The deployment and development is supported by the Docker containers. Therefore, some basic knowledge on how to manage docker containers is required. Additionally, the configuration for docker container is done through docker-compose.

Those tools are also the only application software requirements:

Due to the nature of the application the hardware reccommendations are:

16GB RAM
2 CPUs
30GB disk space

High RAM usage is a result of loading the word-vectors model, used for text representation, into memory and the way docker image building works.

High disk space usage is a result of word-vectors model used, the data that is loaded into the database, and the generated docker images. In case of smaller disk space availability, frequent cleaning of unused docker images, containers and volumes is neccessary.

Running development version#

docker-compose -f docker-compose.yaml -f docker-compose-dev.yaml up -d

It is recommended to use Ctrl+F5 to reload the page during development. Otherwise it is likely for the static files to be loaded from cache.

Backend#

All the application logic is located in the ./email_app directory. Dependencies and virtual environment package management is done with poetry tool.

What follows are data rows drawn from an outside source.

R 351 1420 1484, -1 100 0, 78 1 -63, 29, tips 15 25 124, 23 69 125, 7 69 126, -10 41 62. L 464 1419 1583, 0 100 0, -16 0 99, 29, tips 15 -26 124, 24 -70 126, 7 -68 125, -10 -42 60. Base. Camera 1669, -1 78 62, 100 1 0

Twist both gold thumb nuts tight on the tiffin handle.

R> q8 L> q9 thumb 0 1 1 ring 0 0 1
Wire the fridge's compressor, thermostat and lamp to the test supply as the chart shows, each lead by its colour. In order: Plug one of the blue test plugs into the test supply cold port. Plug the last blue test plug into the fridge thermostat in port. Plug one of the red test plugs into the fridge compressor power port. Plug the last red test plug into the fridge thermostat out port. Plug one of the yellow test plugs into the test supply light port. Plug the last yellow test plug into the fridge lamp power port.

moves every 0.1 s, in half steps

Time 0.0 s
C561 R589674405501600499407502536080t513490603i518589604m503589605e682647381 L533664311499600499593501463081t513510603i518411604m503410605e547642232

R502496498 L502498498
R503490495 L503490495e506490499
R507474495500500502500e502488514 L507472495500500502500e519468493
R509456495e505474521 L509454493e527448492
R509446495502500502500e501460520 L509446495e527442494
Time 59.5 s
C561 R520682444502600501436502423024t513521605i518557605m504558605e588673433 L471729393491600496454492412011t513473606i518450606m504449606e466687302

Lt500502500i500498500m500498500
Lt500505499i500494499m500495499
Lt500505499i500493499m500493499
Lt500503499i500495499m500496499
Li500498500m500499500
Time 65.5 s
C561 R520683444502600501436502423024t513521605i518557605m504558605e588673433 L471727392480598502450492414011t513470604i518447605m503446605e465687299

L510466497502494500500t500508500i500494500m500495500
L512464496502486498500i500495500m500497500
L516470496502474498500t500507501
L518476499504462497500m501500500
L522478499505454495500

The tests for the backend logic are located in the ./tests directory and split further by module. pytest is used for the testing framework.

Frontend#

All javascript stuff should be located in the ./email_app_frontend directory. The main entrypoint is index.js.

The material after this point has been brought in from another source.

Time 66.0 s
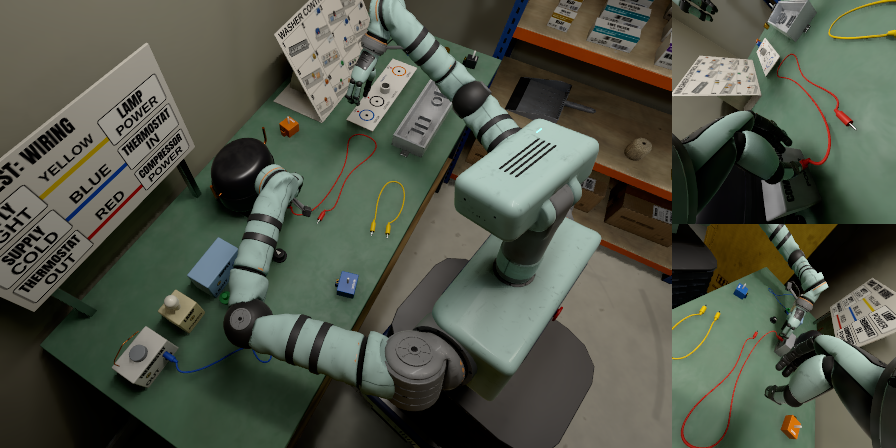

Stylesheet and other static content location

While all the javascript files are located in ./email_app_frontend, other static content is located in ./email_app/src/dist. This was used to simplify the deployment.

The ./email_app/src/dist/main.js file is generated by webpack and should not be edited.

npm is used as the package manager.

Database#

Postgresql is used for the database. Python access is enabled through the sqlalchemy package. To support migrations, the alembic package is utilized. The migration-related scripts are located in the ./migrations directory.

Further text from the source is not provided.